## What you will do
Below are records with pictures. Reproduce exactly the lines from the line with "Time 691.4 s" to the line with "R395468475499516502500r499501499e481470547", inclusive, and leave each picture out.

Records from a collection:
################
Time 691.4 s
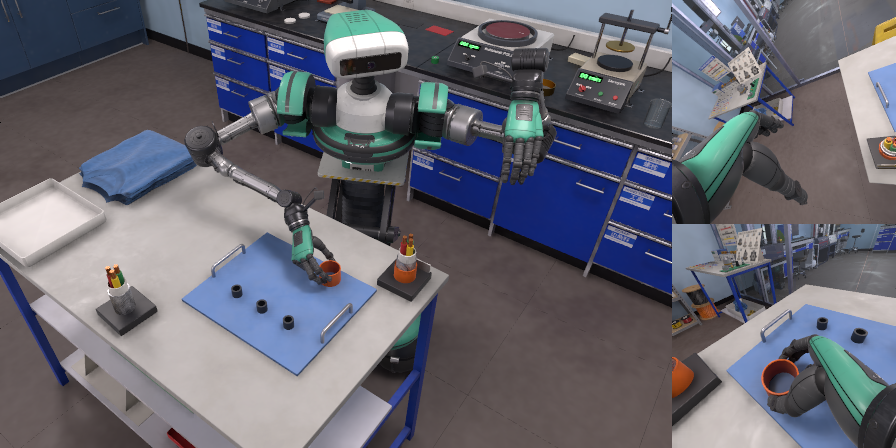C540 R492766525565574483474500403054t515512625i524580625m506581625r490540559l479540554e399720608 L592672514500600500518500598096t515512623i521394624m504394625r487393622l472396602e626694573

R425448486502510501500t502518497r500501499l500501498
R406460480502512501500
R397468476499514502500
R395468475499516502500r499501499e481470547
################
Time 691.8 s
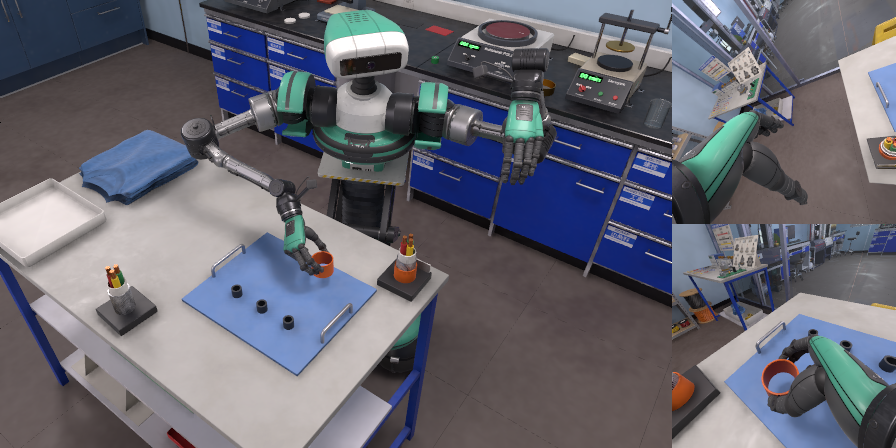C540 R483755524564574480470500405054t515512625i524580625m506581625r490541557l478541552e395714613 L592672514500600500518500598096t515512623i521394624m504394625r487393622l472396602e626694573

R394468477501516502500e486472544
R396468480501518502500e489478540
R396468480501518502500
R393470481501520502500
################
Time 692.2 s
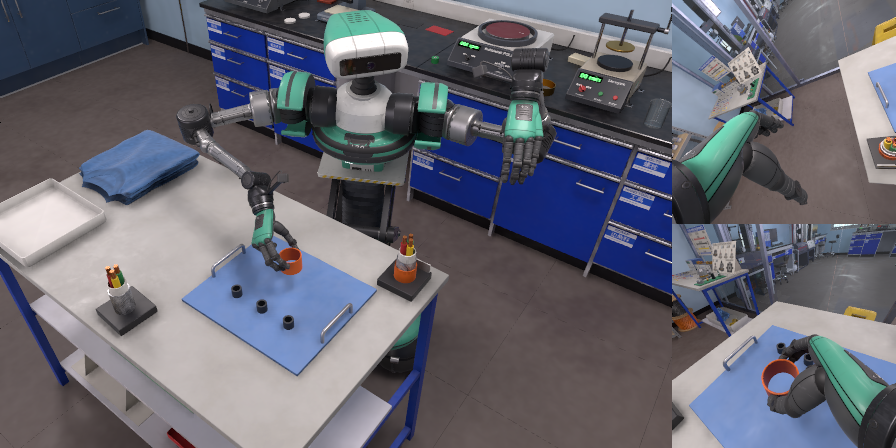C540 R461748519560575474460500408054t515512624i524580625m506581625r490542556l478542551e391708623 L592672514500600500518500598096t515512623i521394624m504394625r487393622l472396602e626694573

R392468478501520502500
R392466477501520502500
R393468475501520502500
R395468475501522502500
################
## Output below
Time 691.4 s
C540 R492766525565574483474500403054t515512625i524580625m506581625r490540559l479540554e399720608 L592672514500600500518500598096t515512623i521394624m504394625r487393622l472396602e626694573

R425448486502510501500t502518497r500501499l500501498
R406460480502512501500
R397468476499514502500
R395468475499516502500r499501499e481470547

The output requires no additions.